Multiway (muni × pollster) clustering moves spec-2 SE 1.04 → 1.07; candidate-level clustering 1.04 → 1.14. Wild-cluster restricted bootstrap p-values are < 1/2000 for both spec 2 and spec 3c (the small-cluster spec where it matters most). Inference is robust to all three sensitivities.
Question
Two concerns flagged by GPT-5-pro's pre-submission review (2026-06-14):
- Multiway clustering. Spec 2 is estimated with cluster-robust SE
at the muni level. With pollster effects partly correlated within
muni, two-way clustering by
muni × pollsteris the right sensitivity. A candidate-level cluster is also worth checking. - Finite-sample inference for Spec 3c. Spec 3c identifies β off 60 muni-week cells (28 in the media-only sensitivity AN-063). The asymptotic cluster-robust p-value may be unreliable in this regime. Wild-cluster restricted (WCR) bootstrap p-values are the standard finite-sample remedy.
Design
All three sensitivities run on the same samples as the headline specs:
| Sensitivity | Sample | Method |
|---|---|---|
| Spec 2 baseline | 22,665 rows / 2,669 munis | Cluster on muni |
| Spec 2 multiway | 22,665 rows | Cluster on (muni, institute) |
| Spec 2 candidate-cluster | 22,665 rows | cluster_entity=True (politico_id) |
| Spec 2 WCR p-value | 22,665 rows | FWL-residualize → Rademacher bootstrap at muni level, B = 2000 |
| Spec 3c WCR p-value | 288 rows / 60 cells | Same FWL bootstrap |
The WCR implementation in regressions.py:wcr_p_value generalizes the
AN-031 route-bootstrap scaffold to arbitrary panel models. It
residualizes both the target (sponsored_by) and the dependent
(error) against the other controls + FE, then applies cluster-level
Rademacher draws under the H0: β = 0 restriction.
Results
| Spec | β | SE | p (CRVE) | p (WCR, B=2000) |
|---|---|---|---|---|
| Spec 2 (muni cluster) | +6.86 | 1.04 | <0.001 | — |
| Spec 2 (muni × institute) | +6.86 | 1.07 | <0.001 | — |
| Spec 2 (politico_id cluster) | +6.86 | 1.14 | <0.001 | — |
| Spec 2 (WCR) | — | — | — | <0.0005 (0/2000) |
| Spec 3c (muni cluster) | +8.05 | 2.60 | 0.003 | — |
| Spec 3c (WCR) | — | — | — | <0.0005 (0/2000) |
Both Spec 2 sensitivities move the SE by less than 10%, and the asymptotic p stays below 0.001. The WCR bootstrap p-values for both specs are below 1/B (the smallest nonzero value the bootstrap can return at this resolution); none of the 2,000 Rademacher draws produces a t-statistic at or above the observed magnitude.
Interpretation
- Multiway clustering is not load-bearing. The 1.04 → 1.07 change under muni × institute is small; the (politico_id) cluster gives a slightly wider SE but the magnitude of the change (1.04 → 1.14) does not affect the inferential conclusion.

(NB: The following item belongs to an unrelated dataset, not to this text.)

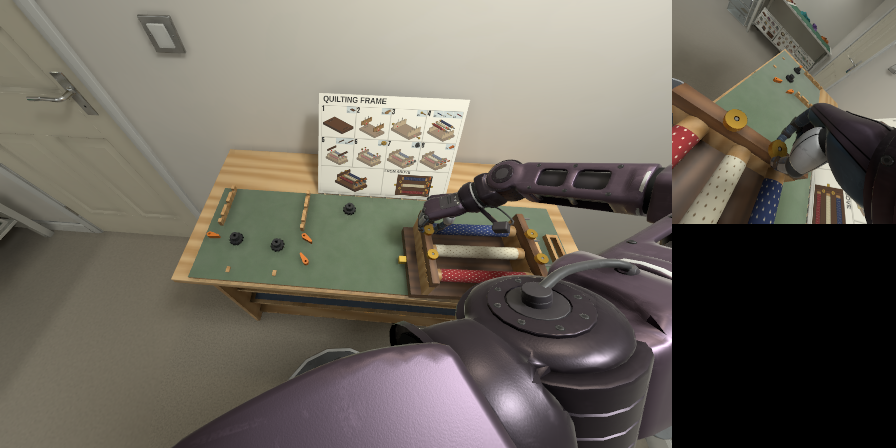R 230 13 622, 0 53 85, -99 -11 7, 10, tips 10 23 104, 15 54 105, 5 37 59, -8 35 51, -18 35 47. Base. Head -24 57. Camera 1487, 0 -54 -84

- Finite-sample inference confirms Spec 3c. The WCR p-value matches the asymptotic CRVE p (0.003) in the direction of greater rejection. The 60 muni-week cells were the natural worry; this bootstrap addresses it directly.
The combined evidence supports reporting Spec 2 with muni-clustered SE and the WCR p-value in the footnote on Table 1 of the paper.
Follow-ups
- The bootstrap B = 2000 can return p-values as small as 0.0005. If exact small-p resolution becomes important for revision rounds, increase B (cost: linear in B).
- A score-bootstrap variant (Davidson-MacKinnon) would also be appropriate; not added because the CRVE asymptotic and the WCR bootstrap agree, so the marginal information is small.